Desde la altura de las ventanas sorprendidas de luz de los hoteles, los rostros curiosos de los turistas recorren la inmensidad poderosa de la Laguna que se adentra sin esfuerzo lamiendo los pies acorazados de metal de algunos negocios. Otros, en cambio, dispuestos a sobreponerse a la sorpresa, compran botas de goma o calzados de plástico, con los que burlar el contratiempo.

Al día siguiente, en los cafés y en las tiendas, la gente comenta, con voz hueca y marinera, cómo lograron vadear la riada salobre, con la paciencia rica y primitiva de quienes han visto subir las mareas tantas veces que ya no recuerdan cómo es el mundo seco de la tierra firme.

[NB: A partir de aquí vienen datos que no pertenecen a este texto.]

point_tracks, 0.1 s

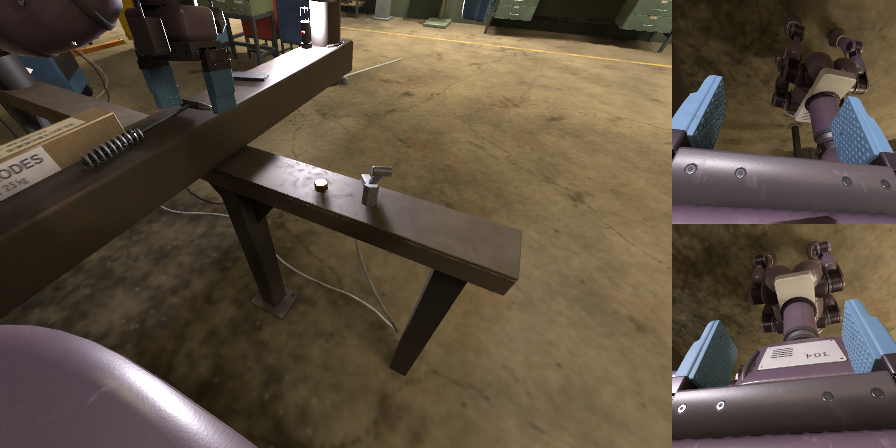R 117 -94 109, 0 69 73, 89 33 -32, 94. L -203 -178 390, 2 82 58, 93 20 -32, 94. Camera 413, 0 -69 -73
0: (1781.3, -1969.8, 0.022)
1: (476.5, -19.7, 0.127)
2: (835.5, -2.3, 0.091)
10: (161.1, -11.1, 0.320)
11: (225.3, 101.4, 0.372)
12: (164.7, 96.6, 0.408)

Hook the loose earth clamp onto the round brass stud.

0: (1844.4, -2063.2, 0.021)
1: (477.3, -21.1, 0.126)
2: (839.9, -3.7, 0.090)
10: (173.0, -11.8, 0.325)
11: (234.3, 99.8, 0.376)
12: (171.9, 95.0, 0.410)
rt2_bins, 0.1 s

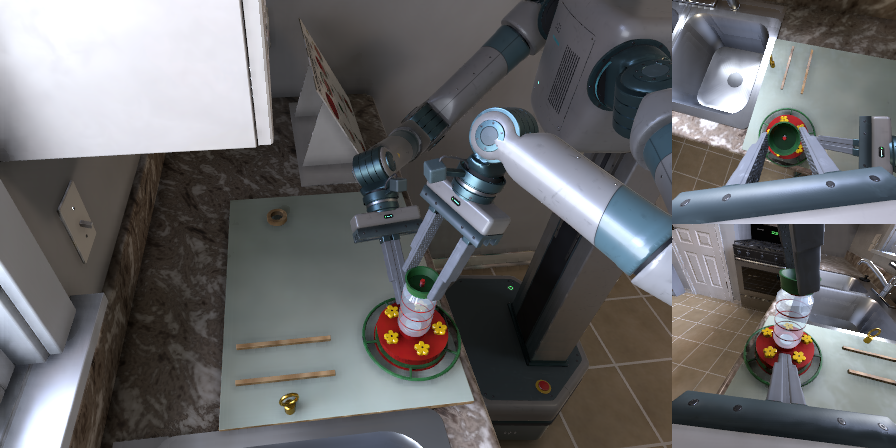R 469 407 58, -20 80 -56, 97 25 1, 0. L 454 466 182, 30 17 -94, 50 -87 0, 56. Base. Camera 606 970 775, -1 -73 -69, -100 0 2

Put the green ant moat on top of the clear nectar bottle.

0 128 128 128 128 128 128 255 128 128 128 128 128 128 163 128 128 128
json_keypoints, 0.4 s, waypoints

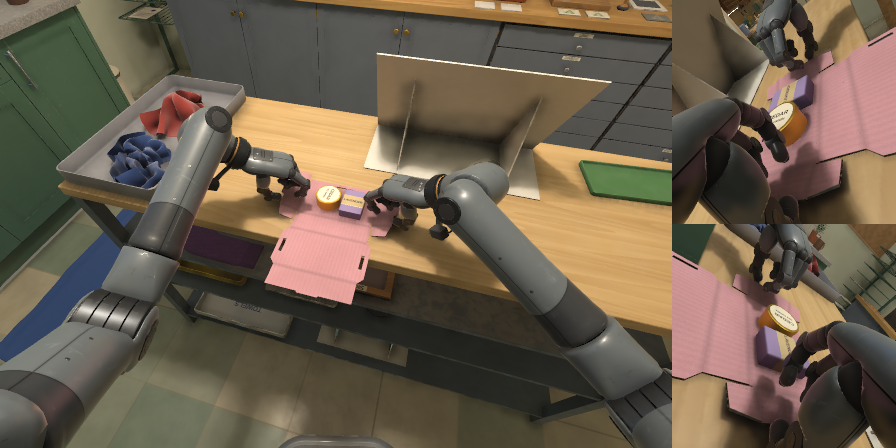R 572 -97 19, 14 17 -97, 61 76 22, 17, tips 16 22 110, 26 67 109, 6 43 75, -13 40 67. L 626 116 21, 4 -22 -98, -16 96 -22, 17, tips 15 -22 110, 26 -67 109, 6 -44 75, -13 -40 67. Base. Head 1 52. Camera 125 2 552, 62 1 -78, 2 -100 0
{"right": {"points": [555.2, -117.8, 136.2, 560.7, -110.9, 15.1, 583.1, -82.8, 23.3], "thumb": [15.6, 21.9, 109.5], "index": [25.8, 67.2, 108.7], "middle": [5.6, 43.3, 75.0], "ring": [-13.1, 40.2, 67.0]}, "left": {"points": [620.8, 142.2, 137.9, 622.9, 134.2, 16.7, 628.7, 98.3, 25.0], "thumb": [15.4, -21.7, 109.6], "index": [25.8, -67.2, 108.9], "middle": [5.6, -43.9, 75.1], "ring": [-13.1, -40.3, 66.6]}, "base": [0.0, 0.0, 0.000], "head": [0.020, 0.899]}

Entre tanto, en las bocanas, el antiguo proyecto Moisés*, sigue su lento avance, superando largos procesos administrativos, políticos y técnicos, que ocupan ya, desde hace más de veinte años, las páginas incrédulas del “Gazzettino”. Pero nadie se impacienta, Venecia lleva en peligro tanto tiempo que todos esperan que siga sobreviviendo a la amenaza con la dignidad indiferente con la que lo ha hecho hasta ahora.




*Proyecto Moisés: proyecto técnico que pretende colocar en las bocanas de puerto del Lido, Malamocco y Chioggia, unas compuertas abatibles que permitan evitar la subida del nivel de agua en la Laguna.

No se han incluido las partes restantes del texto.